This is all pretty obvious when you think about it. In almost any area of human activity, or study, there are an infinite number of possible tasks that could be required, questions that could be asked, limited only by the imagination of the examiners. And obviously, in a test situation, only a few may be chosen, from which a generalisation can be made about the rest. But the more tasks chosen, and the more they are a random sample of the total possible universe of questions, the closer you can get to the "true score". Further, your choice is a biased choice. Different people will choose different samples with different biases. So again, the more people involved in the setting of the examinable tasks, the closer we get to the replicable rank order, and hence to the true score.

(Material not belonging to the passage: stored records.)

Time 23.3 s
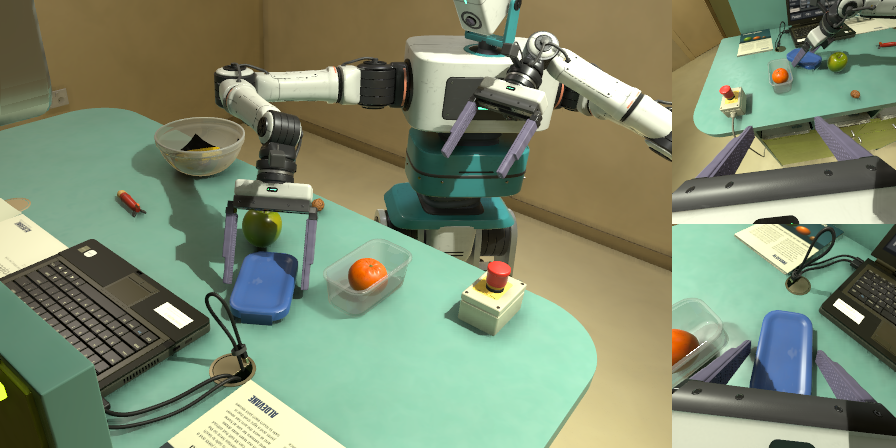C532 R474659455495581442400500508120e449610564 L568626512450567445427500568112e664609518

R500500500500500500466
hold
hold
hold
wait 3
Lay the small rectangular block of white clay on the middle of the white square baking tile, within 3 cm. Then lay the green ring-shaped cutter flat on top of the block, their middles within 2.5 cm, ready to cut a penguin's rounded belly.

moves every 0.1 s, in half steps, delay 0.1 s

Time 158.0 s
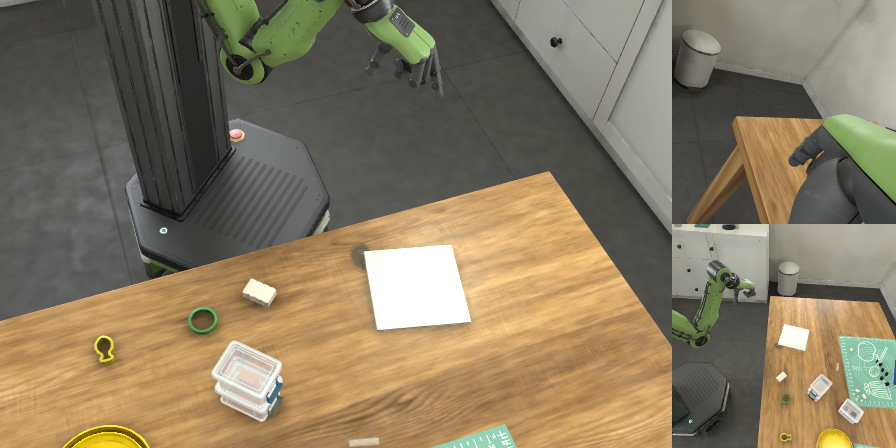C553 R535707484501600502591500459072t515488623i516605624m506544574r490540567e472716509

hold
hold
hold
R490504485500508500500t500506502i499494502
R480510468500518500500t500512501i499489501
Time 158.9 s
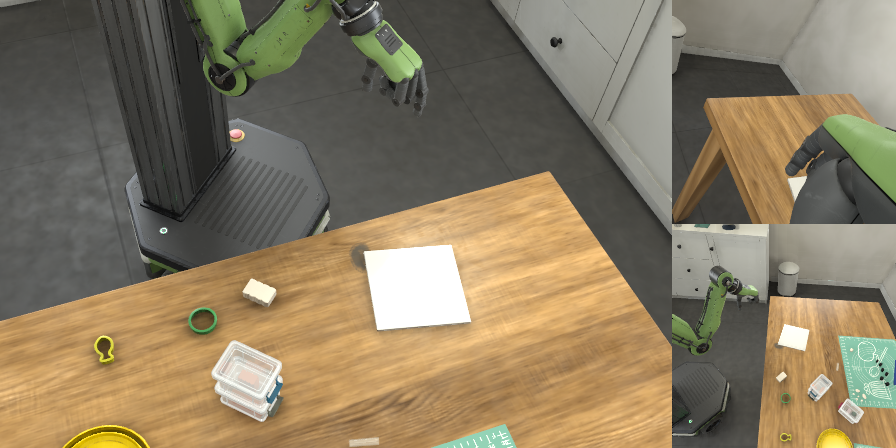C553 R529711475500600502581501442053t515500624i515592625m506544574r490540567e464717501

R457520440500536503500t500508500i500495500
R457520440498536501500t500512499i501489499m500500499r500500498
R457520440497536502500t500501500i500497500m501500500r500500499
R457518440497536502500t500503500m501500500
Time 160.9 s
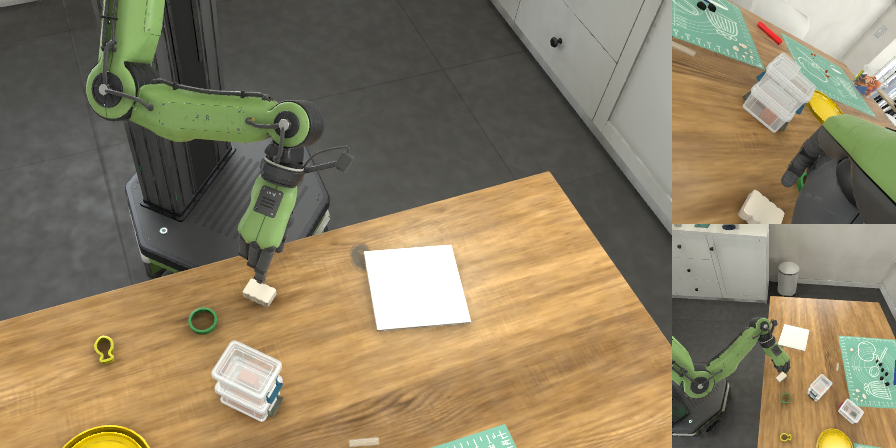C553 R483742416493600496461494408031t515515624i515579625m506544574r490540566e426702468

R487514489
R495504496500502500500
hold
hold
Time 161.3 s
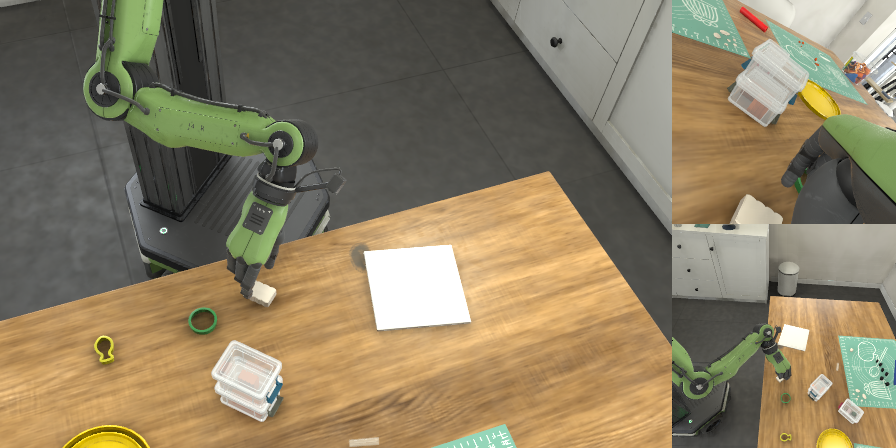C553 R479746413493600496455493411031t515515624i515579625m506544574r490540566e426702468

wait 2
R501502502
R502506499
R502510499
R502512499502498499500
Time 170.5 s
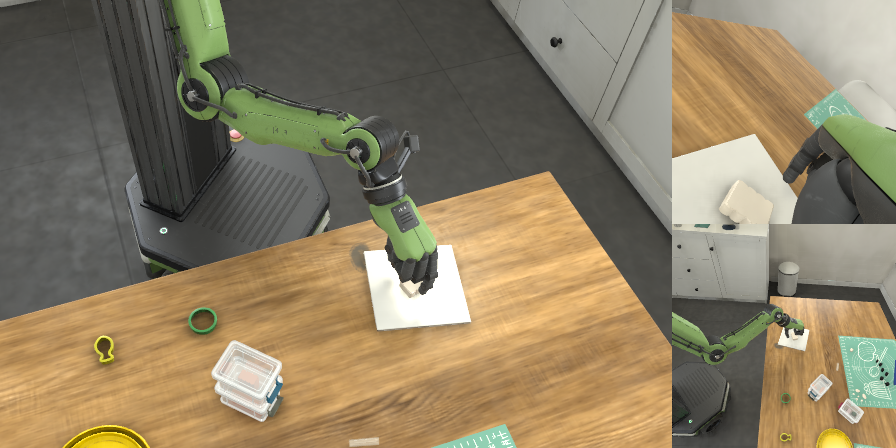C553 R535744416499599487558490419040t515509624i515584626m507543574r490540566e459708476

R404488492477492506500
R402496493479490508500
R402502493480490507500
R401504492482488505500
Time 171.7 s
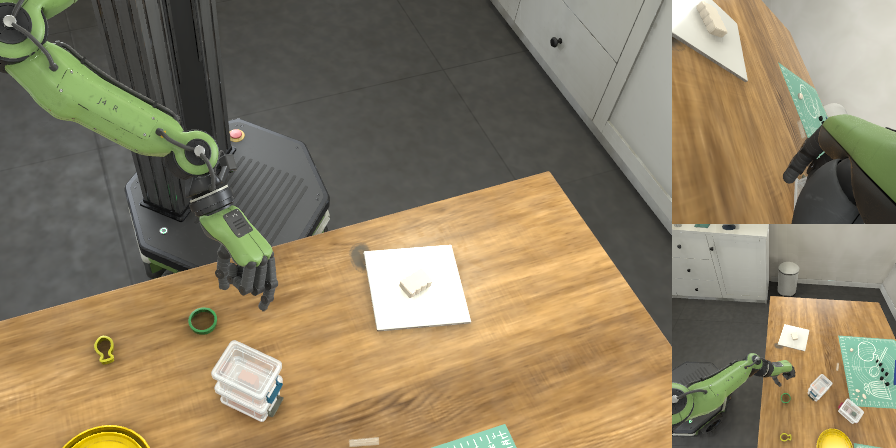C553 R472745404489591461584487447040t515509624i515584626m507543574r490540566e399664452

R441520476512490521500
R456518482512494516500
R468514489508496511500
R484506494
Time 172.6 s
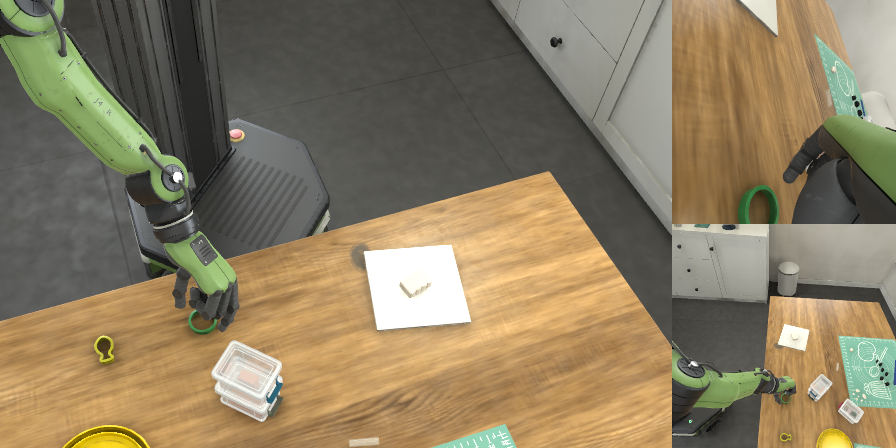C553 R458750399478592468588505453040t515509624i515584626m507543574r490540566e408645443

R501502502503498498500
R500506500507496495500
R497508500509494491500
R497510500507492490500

We can't just stop at the questions, however; different markers rate answers differently. So markers also have to be sampled.

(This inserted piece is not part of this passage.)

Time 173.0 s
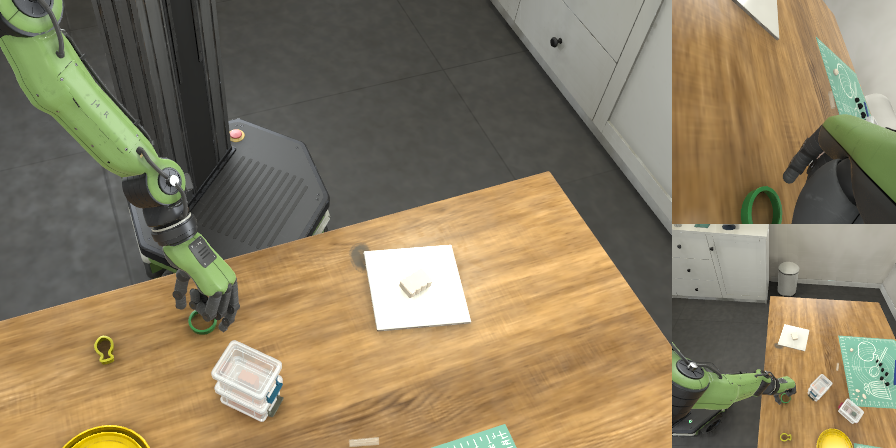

And contexts affect the result. Physical setting often affects performance. Some will perform better at home, some at school, some in an unknown environment. Some produce better work when isolated, as in a "normal" test situation. Others require stimulation in a group, which approximate more "normal" work situations.

The interactional media is sometimes crucial. Some express themselves better with the written word; others are much more comfortable with visual, aural-oral or more physical communication. Meanings can be communicated through many sensory modes. So if we are concerned to assess understanding of some area we would logically need to check across all of these modes.

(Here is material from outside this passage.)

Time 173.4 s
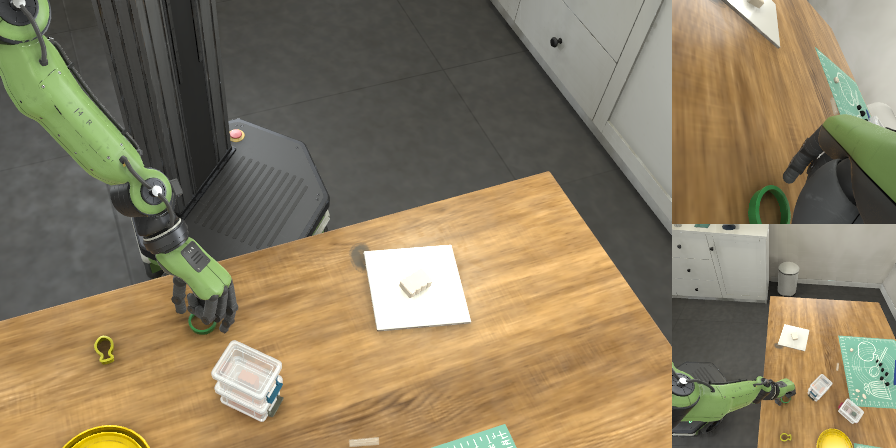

And the time is important. They might do it well before lunch, badly after; successfully today, unsuccessfully in a month's time.

So assessments are required (marks or grades or rank orders), in all these different ways if we are to get a true estimate of a person's attainment or ability.

Whoops

Whadaya mean, whoops?

I saw that

Saw what?

Saw you pull that card out of your sleeve.

What card?

That one with the word "ability" on it.

I didn't pull it out of anywhere. I materialised it. I created it.

You made it up.

I created a useful concept. We all do it all the time.

Useful to who?

Useful to me.

Why is it useful to you to make up a concept called ability.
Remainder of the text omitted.